Wie sich denn das Leben im Senegal von demjenigen in der Schweiz unterscheide? Kaly lacht. Nun, die Schweiz sei eben schon anders, erklärt er. Anders als sein bunter und quirliger Senegal. Und auch anders als Turin, wo die Leute gerne rausgehen und sich alle in der Innenstadt treffen. Und mit seinem spitzbübischen Lachen erzählt er, wie er mit seinen Freunden darüber witzelt, sich nach Ende seiner Karriere in der Schweiz niederzulassen. Dabei wird deutlich, wie unvorstellbar es für ihn ist, sein Leben in der hochgradig geordneten Schweiz zu leben.

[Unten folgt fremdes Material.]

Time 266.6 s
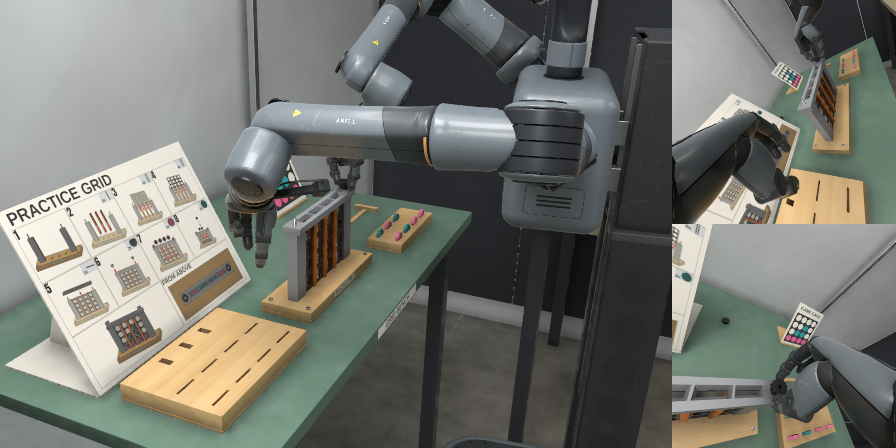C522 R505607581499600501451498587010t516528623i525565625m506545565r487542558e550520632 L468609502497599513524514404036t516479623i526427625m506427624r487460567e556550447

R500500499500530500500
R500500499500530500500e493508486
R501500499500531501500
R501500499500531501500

Und es wirkt äusserst sympathisch, wie er sich geradezu liebevoll über die hiesige Ruhe und die gesellschaftliche Zurückhaltung amüsiert, wie er damit aber gleichzeitig auch seine grosse Wertschätzung dem Land gegenüber zum Ausdruck bringt. «Es ist wirklich sehr ruhig hier», sagt er, jetzt wieder ernster. «Die Leute bleiben gern in den eigenen vier Wänden. Eigentlich passt das ganz gut zu mir. Und, man kann hier ein sehr, sehr gutes Leben führen.» Und plötzlich scheint es gar nicht mehr so abwegig, dass er hier eines Tages sesshaft werden könnte. Und vielleicht kann er dann ja auf eine lange, erfolgreiche Karriere zurückblicken. Es wäre ihm zu wünschen.

Am Ende des Gesprächs bleibt die feste Überzeugung, dass dieser junge Mann seinen Weg machen wird und dass er es sich mit Bestimmtheit verdient haben wird, wenn er dereinst seinen fussballerischen Traum verwirklichen kann. – Traum? «Nein, ich habe zwar ein grosses Ziel. Das würde ich aber nicht als Traum bezeichnen. Mein einziger Traum ist, dass ich mit meiner Familie zusammen sein kann und dass meine Eltern stolz auf mich sind.»